The volume would benefit from an index at the end of the text and a more in-depth thematic synthesis. Considering the comprehensive scope of the many chapters, a glossary of the key terms would improve the accessibility of the many topics covered in the book to the readership. Moreover, while the thematic and disciplinary diversity is certainly a strength of the volume, the authors could have tied the different threads together by highlighting the relationships, in terms of convergences and divergences, of the various chapters. For instance, to ascertain how the somewhat technical topic of solar-powered wheelchairs (Chapter 20) connects to Islamic perspectives on disability (Chapter 27) is largely left to the reader. A concluding summary making the connections between the various thematic strands explicit would have make it easier for future research to pick up on, and further, the important work done in this book. One specific theme of such further work, which the current volume points to only implicitly, might be to challenge the notion of disability altogether from a religious and cultural perspective. Taking the religious and cultural perspectives outlined in the book, such as seeing all humans as God's creation in the monotheistic religions or the cultural philosophy of the value of humanness (Botho/Ubuntu), might actually lead to a point where we would not speak of “people with disabilities,” but recognise different abilities as part of overall human diversity.

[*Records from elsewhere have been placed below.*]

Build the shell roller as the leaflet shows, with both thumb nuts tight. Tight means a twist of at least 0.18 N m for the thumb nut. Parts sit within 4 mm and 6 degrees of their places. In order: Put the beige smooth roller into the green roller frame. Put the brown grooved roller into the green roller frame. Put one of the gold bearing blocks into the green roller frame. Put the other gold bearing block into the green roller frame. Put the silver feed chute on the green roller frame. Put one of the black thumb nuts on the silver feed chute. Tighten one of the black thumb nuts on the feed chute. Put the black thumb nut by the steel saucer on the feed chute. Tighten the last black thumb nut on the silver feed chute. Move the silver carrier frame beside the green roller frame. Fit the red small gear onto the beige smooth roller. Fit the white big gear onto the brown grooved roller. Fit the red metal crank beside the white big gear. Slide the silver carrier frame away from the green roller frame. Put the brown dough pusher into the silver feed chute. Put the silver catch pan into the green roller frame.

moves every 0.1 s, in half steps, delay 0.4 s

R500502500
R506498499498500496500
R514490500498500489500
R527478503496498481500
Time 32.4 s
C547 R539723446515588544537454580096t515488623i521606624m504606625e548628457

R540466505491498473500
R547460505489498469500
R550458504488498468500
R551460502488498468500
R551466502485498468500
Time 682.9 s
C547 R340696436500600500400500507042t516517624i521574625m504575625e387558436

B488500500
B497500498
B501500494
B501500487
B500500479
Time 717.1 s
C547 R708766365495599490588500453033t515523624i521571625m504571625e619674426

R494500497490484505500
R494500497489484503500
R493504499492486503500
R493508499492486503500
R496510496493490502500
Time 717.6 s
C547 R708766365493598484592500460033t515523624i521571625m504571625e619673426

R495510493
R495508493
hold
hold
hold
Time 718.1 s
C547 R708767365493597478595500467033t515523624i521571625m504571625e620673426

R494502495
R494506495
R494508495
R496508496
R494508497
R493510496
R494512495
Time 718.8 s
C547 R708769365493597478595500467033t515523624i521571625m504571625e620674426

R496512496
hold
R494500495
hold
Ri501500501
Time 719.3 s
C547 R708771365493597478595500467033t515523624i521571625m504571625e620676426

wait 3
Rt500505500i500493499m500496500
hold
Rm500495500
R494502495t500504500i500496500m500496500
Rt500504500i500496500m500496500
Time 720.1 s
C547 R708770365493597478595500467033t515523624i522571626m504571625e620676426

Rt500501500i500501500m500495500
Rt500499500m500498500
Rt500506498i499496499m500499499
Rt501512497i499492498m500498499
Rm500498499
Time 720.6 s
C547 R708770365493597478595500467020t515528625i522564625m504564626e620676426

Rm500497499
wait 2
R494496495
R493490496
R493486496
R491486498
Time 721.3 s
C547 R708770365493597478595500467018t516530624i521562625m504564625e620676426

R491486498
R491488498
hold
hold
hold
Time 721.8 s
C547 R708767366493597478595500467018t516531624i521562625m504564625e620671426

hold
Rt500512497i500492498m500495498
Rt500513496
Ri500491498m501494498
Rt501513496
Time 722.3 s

Nonetheless, Disability is not Inability is undoubtedly a highly valuable contribution to scholarship on disability, for which the editors and authors deserve applause. While the book's main geographic focus is on Botswana and southern Africa, the collection has relevance far beyond its immediate context. The book is a must-read for anyone engaged with issues of disability in theory and practice in southern Africa and beyond, be it in academic scholarship, education, religious communities, the health sector, or government institutions.